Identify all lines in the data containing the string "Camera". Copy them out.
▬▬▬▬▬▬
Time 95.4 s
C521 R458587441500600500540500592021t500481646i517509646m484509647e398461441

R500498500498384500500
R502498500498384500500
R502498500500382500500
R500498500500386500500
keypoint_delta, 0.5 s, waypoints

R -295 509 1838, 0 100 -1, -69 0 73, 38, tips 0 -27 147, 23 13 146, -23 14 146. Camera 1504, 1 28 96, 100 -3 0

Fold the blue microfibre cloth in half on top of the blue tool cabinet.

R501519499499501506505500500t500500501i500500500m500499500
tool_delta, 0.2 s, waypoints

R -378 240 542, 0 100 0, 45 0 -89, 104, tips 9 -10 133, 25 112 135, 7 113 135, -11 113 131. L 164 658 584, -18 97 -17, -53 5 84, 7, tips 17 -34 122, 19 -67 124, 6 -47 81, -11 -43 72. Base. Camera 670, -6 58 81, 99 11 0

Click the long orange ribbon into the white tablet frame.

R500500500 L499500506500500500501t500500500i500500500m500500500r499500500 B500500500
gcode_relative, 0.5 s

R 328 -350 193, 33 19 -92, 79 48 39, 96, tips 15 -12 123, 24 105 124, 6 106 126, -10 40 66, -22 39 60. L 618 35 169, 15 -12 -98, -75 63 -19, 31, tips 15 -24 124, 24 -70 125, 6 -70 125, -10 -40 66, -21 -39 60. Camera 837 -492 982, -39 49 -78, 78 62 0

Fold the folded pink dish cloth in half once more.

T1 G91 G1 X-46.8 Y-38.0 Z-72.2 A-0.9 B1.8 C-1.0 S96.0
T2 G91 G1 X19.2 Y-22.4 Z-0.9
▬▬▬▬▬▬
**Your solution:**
R -295 509 1838, 0 100 -1, -69 0 73, 38, tips 0 -27 147, 23 13 146, -23 14 146. Camera 1504, 1 28 96, 100 -3 0
R -378 240 542, 0 100 0, 45 0 -89, 104, tips 9 -10 133, 25 112 135, 7 113 135, -11 113 131. L 164 658 584, -18 97 -17, -53 5 84, 7, tips 17 -34 122, 19 -67 124, 6 -47 81, -11 -43 72. Base. Camera 670, -6 58 81, 99 11 0
R 328 -350 193, 33 19 -92, 79 48 39, 96, tips 15 -12 123, 24 105 124, 6 106 126, -10 40 66, -22 39 60. L 618 35 169, 15 -12 -98, -75 63 -19, 31, tips 15 -24 124, 24 -70 125, 6 -70 125, -10 -40 66, -21 -39 60. Camera 837 -492 982, -39 49 -78, 78 62 0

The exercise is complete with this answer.